Habertürk
    Takipde Kalın!
      Günlük gelişmeleri takip edebilmek için habertürk uygulamasını indirin

        Lyon’da maç öncesi sahaya giren kalabalık, müsabakanın 45 dakika geç başlamasına neden oldu ya. Lyonlular’dan bir kişinin bile burnu kanamasa dahi Fransız kulübünün başkanı “İstanbul’daki maç tatil olsun” deyiverdi. O’nun demesiyle bu iş olmaz elbet ama Beşiktaş’ın her ihtimali düşünüp önlemini alması da şart.

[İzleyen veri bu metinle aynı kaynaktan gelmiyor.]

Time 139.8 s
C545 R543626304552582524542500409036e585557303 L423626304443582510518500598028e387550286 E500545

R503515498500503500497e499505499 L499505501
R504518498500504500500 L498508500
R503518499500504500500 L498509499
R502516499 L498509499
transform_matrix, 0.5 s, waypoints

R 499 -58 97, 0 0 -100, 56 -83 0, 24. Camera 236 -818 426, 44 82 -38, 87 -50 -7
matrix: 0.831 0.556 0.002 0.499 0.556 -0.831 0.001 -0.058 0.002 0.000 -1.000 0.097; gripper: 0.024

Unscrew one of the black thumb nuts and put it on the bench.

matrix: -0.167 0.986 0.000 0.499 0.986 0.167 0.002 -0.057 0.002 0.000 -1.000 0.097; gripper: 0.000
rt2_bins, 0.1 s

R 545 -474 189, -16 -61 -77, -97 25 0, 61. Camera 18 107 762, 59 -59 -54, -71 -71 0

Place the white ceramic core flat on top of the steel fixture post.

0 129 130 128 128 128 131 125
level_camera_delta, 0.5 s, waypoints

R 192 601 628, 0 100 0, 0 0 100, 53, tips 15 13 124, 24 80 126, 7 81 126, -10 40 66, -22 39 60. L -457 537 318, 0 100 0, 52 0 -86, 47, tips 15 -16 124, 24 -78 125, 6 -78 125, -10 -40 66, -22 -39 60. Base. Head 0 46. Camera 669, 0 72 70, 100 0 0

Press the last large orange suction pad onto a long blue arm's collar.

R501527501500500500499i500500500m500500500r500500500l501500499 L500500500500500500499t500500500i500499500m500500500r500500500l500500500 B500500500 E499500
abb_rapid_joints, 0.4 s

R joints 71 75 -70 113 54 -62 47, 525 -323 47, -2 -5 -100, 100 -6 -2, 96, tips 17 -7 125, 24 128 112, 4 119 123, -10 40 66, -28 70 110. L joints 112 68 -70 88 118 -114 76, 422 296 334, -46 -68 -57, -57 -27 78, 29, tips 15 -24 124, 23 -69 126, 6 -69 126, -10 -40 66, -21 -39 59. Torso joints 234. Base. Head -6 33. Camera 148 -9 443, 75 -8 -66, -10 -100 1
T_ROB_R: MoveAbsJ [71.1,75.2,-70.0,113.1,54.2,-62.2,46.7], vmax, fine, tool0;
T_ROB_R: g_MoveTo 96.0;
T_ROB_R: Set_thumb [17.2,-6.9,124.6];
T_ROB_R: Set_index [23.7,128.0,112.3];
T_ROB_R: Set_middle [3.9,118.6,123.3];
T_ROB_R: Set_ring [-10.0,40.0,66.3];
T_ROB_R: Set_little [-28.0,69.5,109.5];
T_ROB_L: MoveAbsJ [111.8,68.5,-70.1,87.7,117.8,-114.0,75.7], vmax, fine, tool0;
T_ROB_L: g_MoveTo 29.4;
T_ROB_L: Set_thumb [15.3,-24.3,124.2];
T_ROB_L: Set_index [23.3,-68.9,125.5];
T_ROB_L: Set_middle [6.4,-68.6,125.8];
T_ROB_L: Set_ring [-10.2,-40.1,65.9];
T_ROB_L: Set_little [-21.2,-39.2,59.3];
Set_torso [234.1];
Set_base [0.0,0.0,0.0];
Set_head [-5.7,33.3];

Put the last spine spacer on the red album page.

        Misal, maçın ertelenme gerekçesini altyazı ile veren UEFA rejisi bile taraflıydı. “Kalabalık kargaşası” diye hayatımızda ilk, muhtemelen son kez duyacağımız bir ibare buldular gerekçe olarak. “Sahaya inen taraftarlar nedeniyle” bile diyemediler. Bu bile rejinin dahi Lyon’a yontmaya meyilli olduğunu gösterir. Ayrıca terör tehdidi yaşayan bir ülkede, üstelik güvenlik derecesi üst düzey maçta 500 polisin olması da Lyon’un hanesine yazılacak bir başka eksi nottur. Fransız basını da (Le Figaro) güvenlik yetersizliğini eleştirmiş. Ha keza L’Equipe de önce Lyonlular’ın Beşiktaşlı taraftarlara saldırdığını, sonrasında olayların başladığından dem vurmuş. Yani demem o ki Beşiktaş’ın eli kuvvetli.

        Ve fakat, gelelim asıl tartışmamız gereken konuya..

        Artık Avrupalı taraftarlarımız takımlarımıza zarar verme noktasına mı geliyor?

        G.Saray, Belçika’da oynar, Avrupalı taraftarlar olay çıkarır. Fenerbahçe bilmem nerede oynar, Avrupalı taraftarlar dolayısıyla ceza alır. Trabzonspor, Almanya’daki maçtan ceza alır... İşte dün de Lyon’da ne olursa olsun ‘torpil atan’; ‘meşale yakan’ Türk taraftarlarının olduğu da bir gerçek... Şimdi şu 3 çıplak gerçeği kabul edelim:

        1- Türkiye’den giden taraftarların büyük kısmı maddi durumu yeterli ve yurt dışı çıkış tecrübeleri fazla kişiler. Dolayısıyla vize iptali ya da yurt dışı yasağı gibi şeylerle uğraşmamak için dahi olsa holigan bile olsalar dikkatli davranıyorlar.

        2- Türkiye’den giden taraftarların büyük bir kısmı farkındalığı yüksek ve takım sadakati yüksek kişiler. Dolayısıyla takımlarına ceza getirecek eylemlerden kaçınıyorlar.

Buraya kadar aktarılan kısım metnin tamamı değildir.